Queridos leitores, feliz ano novo! Que 2017 traga a todos muita paz, muita prosperidade e muitos aprendizados através dos livros!

Começo o ano com um tema um tanto quanto complexo, porém que acredito ser de fundamental importância para o nosso futuro: Blockchain!

Blockchain?!?!

Vou explicar. Já chego lá 🙂

Acredito que muitos aqui estão familiarizados com os modelos econômicos que tem quebrado modelos tradicionais. O Uber nos transportes. O Airbnb para hospedagem. Alibaba em varejo online. Esses e tantos outros negócios que se baseiam na economia social e no compartilhamento para trazerem benefícios a uma camada maior de pessoas. Todos alavancados pelo uso da tecnologia, como forma de aproximar pessoas, serviços e bens que de outra forma estariam desconectados, parados sem uso, desempregados e improdutivos.
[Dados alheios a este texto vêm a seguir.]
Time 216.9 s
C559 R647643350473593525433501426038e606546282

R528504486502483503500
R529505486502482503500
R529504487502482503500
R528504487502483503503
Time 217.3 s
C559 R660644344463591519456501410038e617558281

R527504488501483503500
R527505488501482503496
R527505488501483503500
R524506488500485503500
Vimos essa ruptura em diversas indústrias, e continuamos vendo no dia-a-dia. Porém existe um ramo que continua bastante firme, ainda não incomodado pela onda social: os bancos. Eles ainda tem o monopólio das transações financeiras mundiais, suportados por um modelo de negócio bastante sólido, e também por regulamentações e leis que garantem que consigamos fazer, de forma segura, pagamentos, transferências, remessas, empréstimos, financiamentos, etc.
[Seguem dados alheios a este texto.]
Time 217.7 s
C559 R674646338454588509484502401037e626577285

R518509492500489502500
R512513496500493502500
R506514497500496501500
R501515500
Porém toda essa segurança tem um preço, e não é um baixo. As taxas cobradas para as transações, mais os prazos que precisamos esperar que elas aconteçam, são fora do comum. Você já parou pra pensar que uma remessa de dinheiro para fora do país pode levar de 6 a 10 dias para ser feita? E que as taxas cobradas podem chegar a até 12% do valor? Pense agora que alguns países, como as Filipinas, por exemplo, tem quase 40% do seu PIB em remessas vindas de fora do país.

E aí voltamos ao tema de nosso post. Blockchain. Se acreditamos que temos uma oportunidade em redução de custos, melhoria de processos, aumento de agilidade e melhor distribuição de renda, temos que ter uma tecnologia que vai nos propiciar isso. E aí entra essa palavra difícil. Blockchain é um protocolo de troca de informações online, que funciona quase que como um grande livro registrador mundial. Nele podemos gravar, de forma imutável e segura, toda e qualquer transação que ocorra, tendo assim uma tecnologia que pode substituir o grande papel que cartórios e bancos fazem hoje: o de garantir que um bem é de alguém, e o da transação que ocorreu com aquele bem.
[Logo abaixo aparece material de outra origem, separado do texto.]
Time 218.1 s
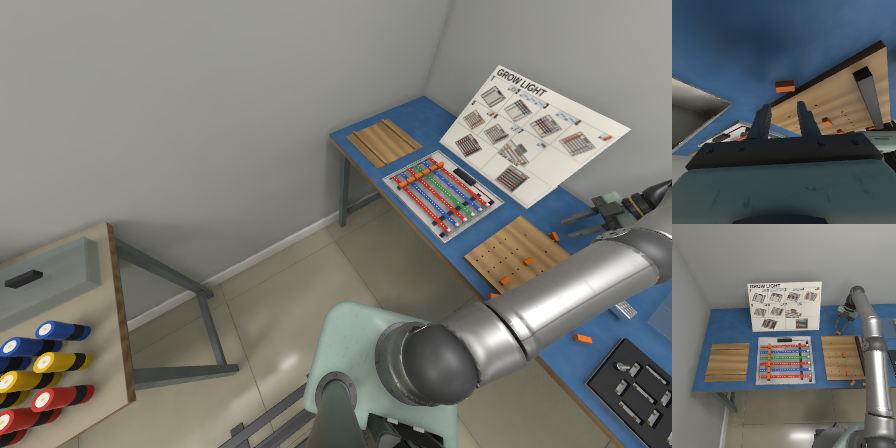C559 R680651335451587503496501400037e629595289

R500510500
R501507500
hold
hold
Ainda tá difícil de entender né? Por isso que nosso amigo Don Tapscott escreveu um livro sobre o assunto 🙂

Blockchain Revolution: How the Technology Behind Bitcoin Is Changing Money, Business, and the World é um livro completo sobre o assunto. Conta a história do tema, começando pelas origens do Bitcoin e como ela influenciou uma geração de investidores na internet, e aí descreve de forma bastante clara todos os impactos que uma tecnologia como o Blockchain pode ter em setores da sociedade como a economia, política, empresas, educação, terceiro setor, etc.

Don escreve sobre impactos da tecnologia com exemplos bastante simples e reais. Os números que passei acima sobre as Filipinas, por exemplo, são retirados do livro, onde ele escreve quase que um capítulo sobre o impacto direto no bolso das pessoas que trabalham fora de seus países de origem e tem que mandar dinheiro de volta para casa teriam. Desde a economia financeira até a transferência quase que imediata de recursos.

blockchain-revolution

With the rise of a global peer-to-peer platform for identity, trust, reputation, and transactions, we will finally be able to rearchitect the deep structures of the firm for innovation, shared-value creation, and perhaps even prosperity for the many, rather than just wealth for the few.

O Autor também coloca, sobre cada tema, princípios do que seria a adoção de uma tecnologia disruptiva como essa, como por exemplo a segurança das identidades – hoje tão deturbada e explícita na era das redes sociais – a integridade dos dados, a melhor distribuição de poder e riqueza, a mudança dos incentivos para que os trabalhos sejam realizados e a facilitação de pagamentos, a preservação dos direitos das pessoas e a inclusão de uma massa de “desbancarizados”, que poderiam começar a transacionar e consumir em um mundo onde eles estão hoje marginalizados por não fazerem parte do sistema bancário.

There are still two billion people without a bank account, and in development world, prosperity is actually declining as social inequality continues to grow.

Na segunda parte do livro, temos um panorama de quais seriam as transformações que a sociedade sofreria ao adotar o blockchain. Novos modelos de negócios seriam possíveis, como por exemplo a holocracia, reduções significativas de custos e aumento de velocidade em desenvolvimento de novos produtos e serviços, bem como a gestão de uma (ou várias) moeda mundial eletrônica.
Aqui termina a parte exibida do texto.